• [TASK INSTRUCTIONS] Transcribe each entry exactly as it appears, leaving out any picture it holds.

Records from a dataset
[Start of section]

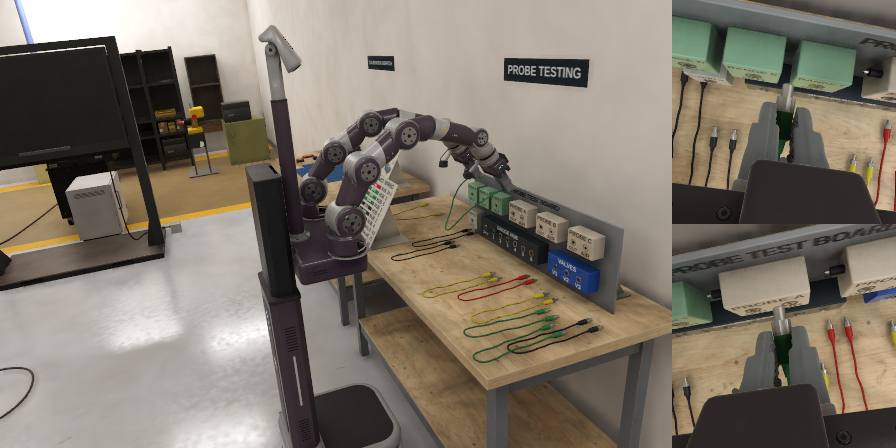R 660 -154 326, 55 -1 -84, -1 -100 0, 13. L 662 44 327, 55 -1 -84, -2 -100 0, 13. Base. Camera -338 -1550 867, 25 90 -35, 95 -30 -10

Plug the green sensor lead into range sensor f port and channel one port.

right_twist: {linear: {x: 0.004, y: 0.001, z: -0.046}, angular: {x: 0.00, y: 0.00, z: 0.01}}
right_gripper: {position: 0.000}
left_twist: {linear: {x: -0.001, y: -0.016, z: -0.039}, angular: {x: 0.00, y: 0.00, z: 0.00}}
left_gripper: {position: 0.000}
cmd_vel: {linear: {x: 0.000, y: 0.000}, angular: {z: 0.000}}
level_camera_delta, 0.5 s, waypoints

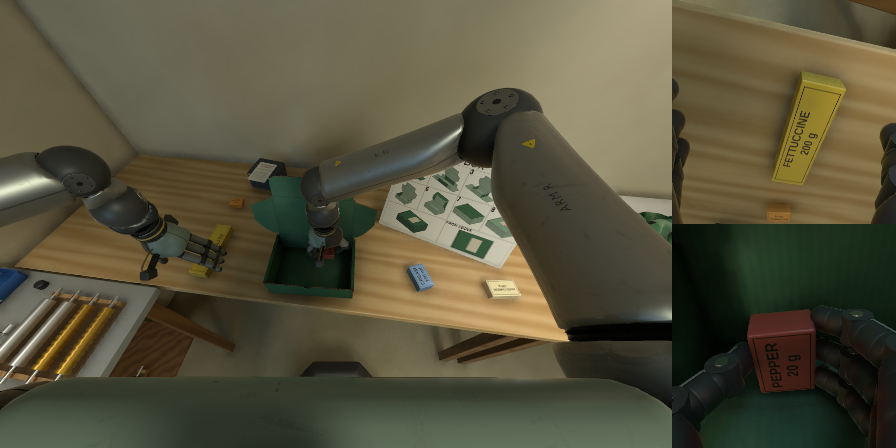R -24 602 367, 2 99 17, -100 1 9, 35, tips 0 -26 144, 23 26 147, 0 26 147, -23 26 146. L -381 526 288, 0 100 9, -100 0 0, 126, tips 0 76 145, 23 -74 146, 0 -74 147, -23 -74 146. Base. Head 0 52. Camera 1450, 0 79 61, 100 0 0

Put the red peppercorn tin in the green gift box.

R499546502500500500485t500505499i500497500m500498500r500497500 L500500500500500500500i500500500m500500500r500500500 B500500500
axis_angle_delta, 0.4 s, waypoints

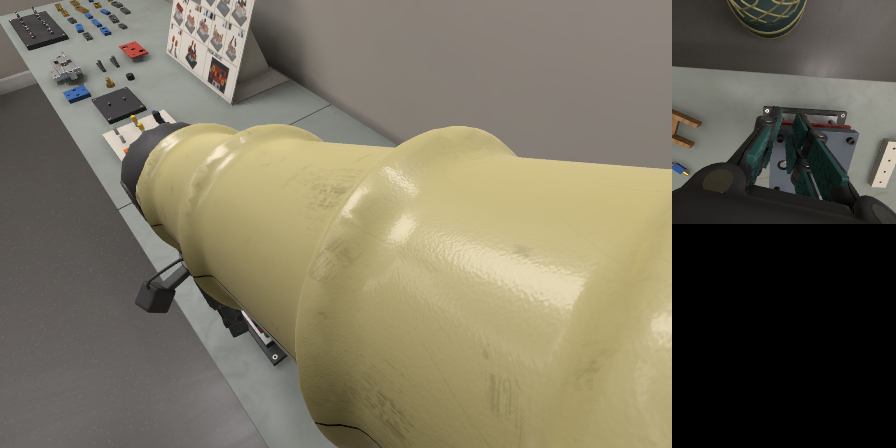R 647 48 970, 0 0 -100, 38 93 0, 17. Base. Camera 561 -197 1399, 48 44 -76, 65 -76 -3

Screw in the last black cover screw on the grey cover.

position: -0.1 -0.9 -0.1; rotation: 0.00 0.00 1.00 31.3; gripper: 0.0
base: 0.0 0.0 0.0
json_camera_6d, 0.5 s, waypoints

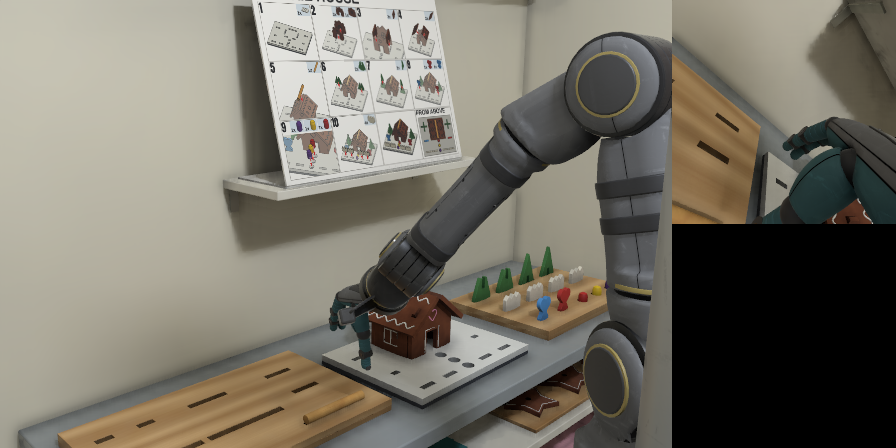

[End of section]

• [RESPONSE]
R 660 -154 326, 55 -1 -84, -1 -100 0, 13. L 662 44 327, 55 -1 -84, -2 -100 0, 13. Base. Camera -338 -1550 867, 25 90 -35, 95 -30 -10

Plug the green sensor lead into range sensor f port and channel one port.

right_twist: {linear: {x: 0.004, y: 0.001, z: -0.046}, angular: {x: 0.00, y: 0.00, z: 0.01}}
right_gripper: {position: 0.000}
left_twist: {linear: {x: -0.001, y: -0.016, z: -0.039}, angular: {x: 0.00, y: 0.00, z: 0.00}}
left_gripper: {position: 0.000}
cmd_vel: {linear: {x: 0.000, y: 0.000}, angular: {z: 0.000}}
level_camera_delta, 0.5 s, waypoints

R -24 602 367, 2 99 17, -100 1 9, 35, tips 0 -26 144, 23 26 147, 0 26 147, -23 26 146. L -381 526 288, 0 100 9, -100 0 0, 126, tips 0 76 145, 23 -74 146, 0 -74 147, -23 -74 146. Base. Head 0 52. Camera 1450, 0 79 61, 100 0 0

Put the red peppercorn tin in the green gift box.

R499546502500500500485t500505499i500497500m500498500r500497500 L500500500500500500500i500500500m500500500r500500500 B500500500
axis_angle_delta, 0.4 s, waypoints

R 647 48 970, 0 0 -100, 38 93 0, 17. Base. Camera 561 -197 1399, 48 44 -76, 65 -76 -3

Screw in the last black cover screw on the grey cover.

position: -0.1 -0.9 -0.1; rotation: 0.00 0.00 1.00 31.3; gripper: 0.0
base: 0.0 0.0 0.0
json_camera_6d, 0.5 s, waypoints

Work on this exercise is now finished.